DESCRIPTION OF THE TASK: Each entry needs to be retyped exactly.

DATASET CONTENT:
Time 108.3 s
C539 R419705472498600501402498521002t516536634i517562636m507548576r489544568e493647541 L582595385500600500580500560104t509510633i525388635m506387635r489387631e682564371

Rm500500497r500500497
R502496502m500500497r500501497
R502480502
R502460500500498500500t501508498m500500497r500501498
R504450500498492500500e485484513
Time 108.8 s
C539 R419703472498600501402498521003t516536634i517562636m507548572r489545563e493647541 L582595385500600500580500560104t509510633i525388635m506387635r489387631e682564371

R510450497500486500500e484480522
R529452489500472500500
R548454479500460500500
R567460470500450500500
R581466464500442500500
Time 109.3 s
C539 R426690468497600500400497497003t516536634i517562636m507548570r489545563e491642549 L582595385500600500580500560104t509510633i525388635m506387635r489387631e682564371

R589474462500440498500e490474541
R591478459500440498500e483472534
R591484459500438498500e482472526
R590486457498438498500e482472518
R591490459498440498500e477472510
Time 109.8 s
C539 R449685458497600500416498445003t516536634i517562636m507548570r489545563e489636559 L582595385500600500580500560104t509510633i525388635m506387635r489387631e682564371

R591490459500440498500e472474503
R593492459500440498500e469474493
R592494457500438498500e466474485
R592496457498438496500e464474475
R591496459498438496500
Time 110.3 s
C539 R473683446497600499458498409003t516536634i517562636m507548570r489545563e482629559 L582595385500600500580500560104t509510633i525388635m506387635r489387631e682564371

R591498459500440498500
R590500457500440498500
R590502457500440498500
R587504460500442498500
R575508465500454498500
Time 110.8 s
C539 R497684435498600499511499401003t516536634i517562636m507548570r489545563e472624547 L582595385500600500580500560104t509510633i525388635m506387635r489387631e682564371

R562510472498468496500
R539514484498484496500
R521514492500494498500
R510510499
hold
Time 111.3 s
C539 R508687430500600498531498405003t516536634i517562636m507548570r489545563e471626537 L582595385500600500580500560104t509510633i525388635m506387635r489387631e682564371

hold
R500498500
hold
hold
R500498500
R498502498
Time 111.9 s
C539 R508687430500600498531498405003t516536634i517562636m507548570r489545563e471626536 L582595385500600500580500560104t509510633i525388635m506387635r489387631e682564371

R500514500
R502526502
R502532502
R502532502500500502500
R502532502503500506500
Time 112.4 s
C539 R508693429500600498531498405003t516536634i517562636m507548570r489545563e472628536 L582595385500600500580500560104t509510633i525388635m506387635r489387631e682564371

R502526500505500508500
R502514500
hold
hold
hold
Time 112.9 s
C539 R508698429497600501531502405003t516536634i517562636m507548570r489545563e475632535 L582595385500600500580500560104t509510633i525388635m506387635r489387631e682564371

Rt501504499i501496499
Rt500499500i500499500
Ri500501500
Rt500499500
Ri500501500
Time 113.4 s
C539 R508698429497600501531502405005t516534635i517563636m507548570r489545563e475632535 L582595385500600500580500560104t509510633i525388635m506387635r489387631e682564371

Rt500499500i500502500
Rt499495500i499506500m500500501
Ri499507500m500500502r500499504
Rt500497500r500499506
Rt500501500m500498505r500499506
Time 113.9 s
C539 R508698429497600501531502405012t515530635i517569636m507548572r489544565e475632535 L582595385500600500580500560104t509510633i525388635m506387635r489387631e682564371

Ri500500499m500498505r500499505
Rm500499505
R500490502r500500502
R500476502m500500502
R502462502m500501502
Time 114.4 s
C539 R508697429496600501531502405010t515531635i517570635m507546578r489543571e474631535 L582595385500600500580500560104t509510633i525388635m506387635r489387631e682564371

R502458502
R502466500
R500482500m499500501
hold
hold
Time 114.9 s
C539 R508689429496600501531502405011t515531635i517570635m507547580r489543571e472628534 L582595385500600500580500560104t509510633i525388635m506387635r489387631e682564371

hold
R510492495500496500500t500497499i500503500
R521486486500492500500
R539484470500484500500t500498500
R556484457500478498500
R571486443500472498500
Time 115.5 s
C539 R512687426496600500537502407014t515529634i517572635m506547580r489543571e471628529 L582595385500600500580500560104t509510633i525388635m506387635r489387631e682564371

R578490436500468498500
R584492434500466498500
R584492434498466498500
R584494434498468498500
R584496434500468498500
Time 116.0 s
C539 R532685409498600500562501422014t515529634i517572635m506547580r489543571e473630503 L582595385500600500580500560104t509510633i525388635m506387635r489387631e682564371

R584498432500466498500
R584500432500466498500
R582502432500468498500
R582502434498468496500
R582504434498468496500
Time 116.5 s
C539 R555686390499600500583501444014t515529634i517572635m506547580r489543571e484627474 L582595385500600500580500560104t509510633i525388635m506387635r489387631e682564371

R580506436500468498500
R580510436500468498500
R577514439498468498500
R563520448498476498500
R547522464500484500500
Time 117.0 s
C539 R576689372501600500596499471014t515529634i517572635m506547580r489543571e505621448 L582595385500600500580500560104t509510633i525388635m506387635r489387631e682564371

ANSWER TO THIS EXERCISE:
Time 108.3 s
C539 R419705472498600501402498521002t516536634i517562636m507548576r489544568e493647541 L582595385500600500580500560104t509510633i525388635m506387635r489387631e682564371

Rm500500497r500500497
R502496502m500500497r500501497
R502480502
R502460500500498500500t501508498m500500497r500501498
R504450500498492500500e485484513
Time 108.8 s
C539 R419703472498600501402498521003t516536634i517562636m507548572r489545563e493647541 L582595385500600500580500560104t509510633i525388635m506387635r489387631e682564371

R510450497500486500500e484480522
R529452489500472500500
R548454479500460500500
R567460470500450500500
R581466464500442500500
Time 109.3 s
C539 R426690468497600500400497497003t516536634i517562636m507548570r489545563e491642549 L582595385500600500580500560104t509510633i525388635m506387635r489387631e682564371

R589474462500440498500e490474541
R591478459500440498500e483472534
R591484459500438498500e482472526
R590486457498438498500e482472518
R591490459498440498500e477472510
Time 109.8 s
C539 R449685458497600500416498445003t516536634i517562636m507548570r489545563e489636559 L582595385500600500580500560104t509510633i525388635m506387635r489387631e682564371

R591490459500440498500e472474503
R593492459500440498500e469474493
R592494457500438498500e466474485
R592496457498438496500e464474475
R591496459498438496500
Time 110.3 s
C539 R473683446497600499458498409003t516536634i517562636m507548570r489545563e482629559 L582595385500600500580500560104t509510633i525388635m506387635r489387631e682564371

R591498459500440498500
R590500457500440498500
R590502457500440498500
R587504460500442498500
R575508465500454498500
Time 110.8 s
C539 R497684435498600499511499401003t516536634i517562636m507548570r489545563e472624547 L582595385500600500580500560104t509510633i525388635m506387635r489387631e682564371

R562510472498468496500
R539514484498484496500
R521514492500494498500
R510510499
hold
Time 111.3 s
C539 R508687430500600498531498405003t516536634i517562636m507548570r489545563e471626537 L582595385500600500580500560104t509510633i525388635m506387635r489387631e682564371

hold
R500498500
hold
hold
R500498500
R498502498
Time 111.9 s
C539 R508687430500600498531498405003t516536634i517562636m507548570r489545563e471626536 L582595385500600500580500560104t509510633i525388635m506387635r489387631e682564371

R500514500
R502526502
R502532502
R502532502500500502500
R502532502503500506500
Time 112.4 s
C539 R508693429500600498531498405003t516536634i517562636m507548570r489545563e472628536 L582595385500600500580500560104t509510633i525388635m506387635r489387631e682564371

R502526500505500508500
R502514500
hold
hold
hold
Time 112.9 s
C539 R508698429497600501531502405003t516536634i517562636m507548570r489545563e475632535 L582595385500600500580500560104t509510633i525388635m506387635r489387631e682564371

Rt501504499i501496499
Rt500499500i500499500
Ri500501500
Rt500499500
Ri500501500
Time 113.4 s
C539 R508698429497600501531502405005t516534635i517563636m507548570r489545563e475632535 L582595385500600500580500560104t509510633i525388635m506387635r489387631e682564371

Rt500499500i500502500
Rt499495500i499506500m500500501
Ri499507500m500500502r500499504
Rt500497500r500499506
Rt500501500m500498505r500499506
Time 113.9 s
C539 R508698429497600501531502405012t515530635i517569636m507548572r489544565e475632535 L582595385500600500580500560104t509510633i525388635m506387635r489387631e682564371

Ri500500499m500498505r500499505
Rm500499505
R500490502r500500502
R500476502m500500502
R502462502m500501502
Time 114.4 s
C539 R508697429496600501531502405010t515531635i517570635m507546578r489543571e474631535 L582595385500600500580500560104t509510633i525388635m506387635r489387631e682564371

R502458502
R502466500
R500482500m499500501
hold
hold
Time 114.9 s
C539 R508689429496600501531502405011t515531635i517570635m507547580r489543571e472628534 L582595385500600500580500560104t509510633i525388635m506387635r489387631e682564371

hold
R510492495500496500500t500497499i500503500
R521486486500492500500
R539484470500484500500t500498500
R556484457500478498500
R571486443500472498500
Time 115.5 s
C539 R512687426496600500537502407014t515529634i517572635m506547580r489543571e471628529 L582595385500600500580500560104t509510633i525388635m506387635r489387631e682564371

R578490436500468498500
R584492434500466498500
R584492434498466498500
R584494434498468498500
R584496434500468498500
Time 116.0 s
C539 R532685409498600500562501422014t515529634i517572635m506547580r489543571e473630503 L582595385500600500580500560104t509510633i525388635m506387635r489387631e682564371

R584498432500466498500
R584500432500466498500
R582502432500468498500
R582502434498468496500
R582504434498468496500
Time 116.5 s
C539 R555686390499600500583501444014t515529634i517572635m506547580r489543571e484627474 L582595385500600500580500560104t509510633i525388635m506387635r489387631e682564371

R580506436500468498500
R580510436500468498500
R577514439498468498500
R563520448498476498500
R547522464500484500500
Time 117.0 s
C539 R576689372501600500596499471014t515529634i517572635m506547580r489543571e505621448 L582595385500600500580500560104t509510633i525388635m506387635r489387631e682564371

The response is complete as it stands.